Treasury has opened FOFA amendments for public consultation over the next three weeks, including removing the amendments to the
Best Interest Duty provisions.
As
Insurance Business reported last year, from 1 July, 2013, brokers would not be able to move clients to a new policy or insurer if there is no proven benefit under the
Best Interest Duty guidelines of Future of Financial Advice reforms.
However, the Abbott Government says the previous administration’s reforms are “unwieldy, burdensome and unnecessarily complex”.
As a result, the Government has released draft regulations and legislation for its proposed reforms to the public to discuss.
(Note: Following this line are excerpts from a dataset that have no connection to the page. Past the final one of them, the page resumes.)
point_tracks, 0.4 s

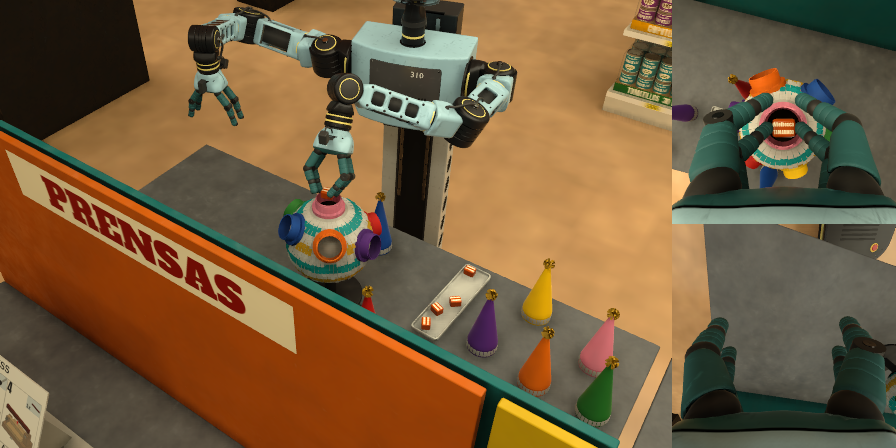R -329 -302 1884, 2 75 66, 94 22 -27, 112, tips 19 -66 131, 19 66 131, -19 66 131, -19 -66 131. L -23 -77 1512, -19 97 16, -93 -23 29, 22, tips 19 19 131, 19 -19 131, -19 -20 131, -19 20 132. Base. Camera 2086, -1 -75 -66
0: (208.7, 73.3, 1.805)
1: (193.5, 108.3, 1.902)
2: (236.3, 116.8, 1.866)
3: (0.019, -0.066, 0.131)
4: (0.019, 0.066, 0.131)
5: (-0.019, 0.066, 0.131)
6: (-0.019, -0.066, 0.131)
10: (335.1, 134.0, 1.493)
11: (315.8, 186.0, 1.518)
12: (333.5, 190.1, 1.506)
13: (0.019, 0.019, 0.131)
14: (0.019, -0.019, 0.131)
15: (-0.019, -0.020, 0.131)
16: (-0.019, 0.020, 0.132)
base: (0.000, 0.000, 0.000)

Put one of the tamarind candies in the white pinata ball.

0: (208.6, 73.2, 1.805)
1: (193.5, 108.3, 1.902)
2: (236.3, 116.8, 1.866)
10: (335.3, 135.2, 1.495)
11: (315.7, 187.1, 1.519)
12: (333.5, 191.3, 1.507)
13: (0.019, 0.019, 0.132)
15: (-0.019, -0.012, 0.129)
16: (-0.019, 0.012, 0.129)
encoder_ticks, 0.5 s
They include removing paragraph 961B (2) (g), known as the ‘catch all’ provision in
Best Interest Duty.
The Government says that subsection 961B(2) provides a “safe harbour for satisfying the best interests duty and lists a series of steps that an adviser must prove that they have taken any other step [in addition to the six preceding ones] that […]would reasonably be regarded as being in the best interest of the client”.
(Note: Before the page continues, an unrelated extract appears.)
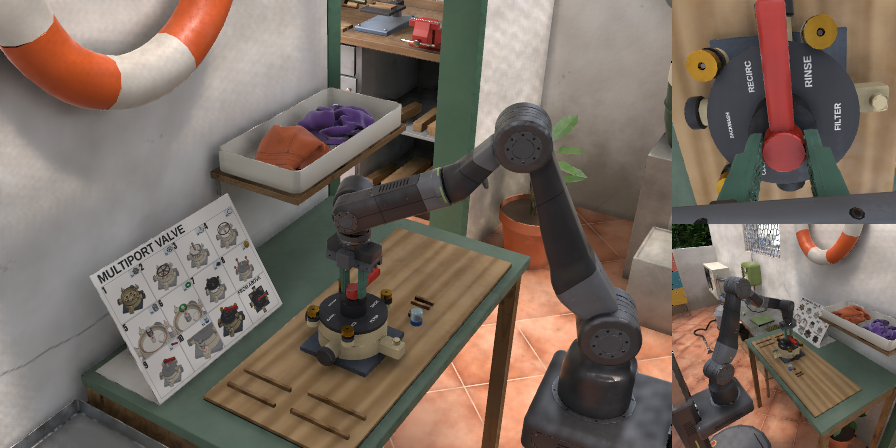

There are concerns that removing the ‘catch-all’ provision would lead to consumers receiving lower quality advice as it would weaken the best interest duty and reduce it to a ‘tick box’ exercise for brokers.
However, this amendment is likely to garner some praise from brokers who last year took issue with plans for a
Best Interest Duty guideline,
branding it “absurd” and “rubbish”.
“The concept of disallowing a change in underwriter where there is no ‘reason’ of benefit to the insured is absurd,” said insurance broker David Clarke.
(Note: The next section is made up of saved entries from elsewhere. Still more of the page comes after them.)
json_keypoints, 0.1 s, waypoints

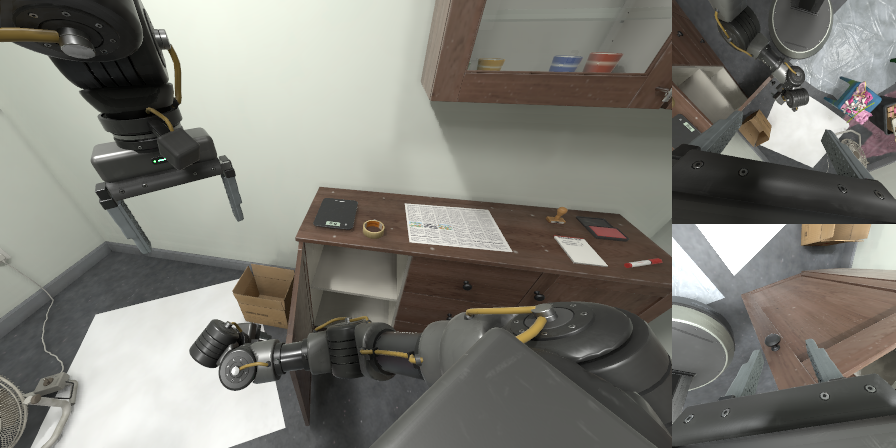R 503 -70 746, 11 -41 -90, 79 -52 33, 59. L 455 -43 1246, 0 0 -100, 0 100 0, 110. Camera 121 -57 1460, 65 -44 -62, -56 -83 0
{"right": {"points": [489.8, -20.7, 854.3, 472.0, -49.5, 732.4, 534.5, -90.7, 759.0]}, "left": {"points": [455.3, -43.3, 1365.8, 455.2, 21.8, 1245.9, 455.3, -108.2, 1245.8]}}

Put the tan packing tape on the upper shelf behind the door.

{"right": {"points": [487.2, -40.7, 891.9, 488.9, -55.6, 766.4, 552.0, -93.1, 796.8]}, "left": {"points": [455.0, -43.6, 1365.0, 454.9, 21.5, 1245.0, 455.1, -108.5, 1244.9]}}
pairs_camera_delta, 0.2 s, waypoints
Assistant Treasurer, Senator Arthur Sinodinos said the amendment would give brokers renewed confidence in their work.
Other key amendments include:
- Removing the opt-in requirement
- Streamlining the annual fee disclosure requirements;
- Amending the best interests duty to allow for scaled advice;
- Exempting general advice from conflicted remuneration; and
- Amending grandfathering to allow for adviser movements.
The draft legislative amendments and draft regulations are available at the
FOFA website.
To try to get the law in place for the financial services industry as fast as possible, the Government will put in “time sensitive measures” through regulations to the extent legally possible, with amendments to be subsequently made in the primary legislation, Treasury said.
The interim regulations – those made redundant by the passing of the legislative amendments – will be repealed once the legislative amendments have been passed, while amendments best addressed via regulations will remain in place.
The consultation process will be open for three weeks, with submissions closing on 19 February.
Following the consultation process, the Government predicts regulations will be made at the end of March 2014 and a Bill will be introduced into Parliament in the 2014 autumn sitting period to be passed into law during the winter sitting period.